Конечно, наука не допускает никаких причин, кроме естественных, а потому практика, основанная на научном понимании причинности, означает чувственно-предметное взаимодействие, не допускающее вмешательства каких-либо «иных» сил. При магических процедурах воздействие осуществляется именно на сверхъестественные, мистические силы. Кстати, именно этим и определяется враждебное отношение к магии со стороны религии: религия предполагает управляющее воздействие со стороны сверхъестественных сил, тогда как в магии, наоборот, человек управляет сверхъестественными силами. «…Религия – поскольку она предполагает, что миром управляют сознательные агенты, которых можно отвратить от их намерений путем убеждения, – фундаментально противоположна магии и науке. <…> Магия часто имеет дело с духами, то есть с личными агентами, что роднит ее с религией. Но магия обращается с ними точно так же, как она обращается с неодушевленными силами, то есть, вместо того, чтобы, подобно религии, умилостивлять и умиротворять их, она их принуждает и заставляет»53.

Многообразие магии определяется многообразием представлений о мифической (мистической) причинности.

Закон партиципации (сопричастности) составляет основу контагиозной магии. Вещи, которые однажды находились в соприкосновении, пребывают в контакте постоянно, то есть и на расстоянии54.

Парциальная магия основана на представлении о том, что часть тождественна целому. «То, что происходит с отделившейся, обособившейся частью, происходит и с целым: не только тот, кто завладеет отдельной частью человеческого тела, но и тот, кому удастся захватить любую, хотя бы и ”неорганическую” его часть, например, ногти или волосы, будет иметь волшебную силу над личностью, которой эти части принадлежат»55.

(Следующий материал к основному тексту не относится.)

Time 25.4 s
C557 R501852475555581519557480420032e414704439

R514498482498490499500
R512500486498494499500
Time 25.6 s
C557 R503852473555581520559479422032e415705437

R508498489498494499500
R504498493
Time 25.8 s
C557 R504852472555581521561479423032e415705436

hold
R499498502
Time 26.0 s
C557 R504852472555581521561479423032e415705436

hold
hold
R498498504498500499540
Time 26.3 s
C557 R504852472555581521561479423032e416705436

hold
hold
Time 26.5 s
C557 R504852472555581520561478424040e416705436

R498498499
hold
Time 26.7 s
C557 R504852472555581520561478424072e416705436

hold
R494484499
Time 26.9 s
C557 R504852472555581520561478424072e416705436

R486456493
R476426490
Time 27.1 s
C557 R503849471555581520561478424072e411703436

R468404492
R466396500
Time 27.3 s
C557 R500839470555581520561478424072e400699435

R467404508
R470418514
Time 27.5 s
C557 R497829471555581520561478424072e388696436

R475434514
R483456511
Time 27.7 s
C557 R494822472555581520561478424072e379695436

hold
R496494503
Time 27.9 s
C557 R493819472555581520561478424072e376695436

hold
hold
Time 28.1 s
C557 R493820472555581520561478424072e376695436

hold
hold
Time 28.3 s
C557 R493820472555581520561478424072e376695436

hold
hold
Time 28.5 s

В основе гомеопатической, или имитативной, магии лежит восприятие подобия вещей как их идентичности. «В силу мистической связи между изображением и оригиналом… изображение одновременно и оригинал… Значит, от изображения можно получить то же, что и от оригинала, на оригинал можно действовать через изображение»56. Этот принцип используется в белой магии – например, магии врачевания, трудовой магии, но чаще – в черной магии, то есть магии нанесения вреда. «Вероятно, наиболее привычным применением принципа ”подобное производит подобное” являются предпринимавшиеся многими народами в разные эпохи попытки нанести вред врагу или уничтожить его путем нанесения увечий его изображению или уничтожения последнего в полной уверенности, что человек, против которого направлены эти магические действия, испытает при этом те же страдания или умрет»57.

На этом же принципе – действие над имитацией (изображением) какого-либо существа или явления мистически тождественно действию над самим имитируемым существом или явлением (оригиналом) – основана вся мистическая драматизация. Дело в том, что участие в обряде (имеющем магический смысл) переживается как чувство сопричастности мистической реальности. Правильнее поэтому было бы называть первобытное драматическое действие не обрядом, а таинством.

Важность такого рода мифически-драматических действий трудно переоценить. «Миф всегда синтетически жизнен и состоит из живых личностей, судьба которых освещена эмоционально и интимно ощутительно»58. Что такое «интимно-ощутительно» как не другое обозначение сопричастности?

Эта мистическая сопричастность объекту не похожа на субъектно-объектное отношение, свойственное современному человеку, когда объект полагается как не-Я. «Сущность сопричастности заключается как раз в том, что всякая двойственность в ней стирается, сглаживается, что, вопреки принципу противоречия, субъект является одновременно самим собой и существом, которому он сопричастен»59. Мистическая сопричастность – это единосущность. Подобные описания встречаются у мистиков как Востока, так и Запада, начиная с описания экстаза Плотина. Мистическая сопричастность – это «сфера подлинно жизненного взаимообщения субъекта и объекта»60.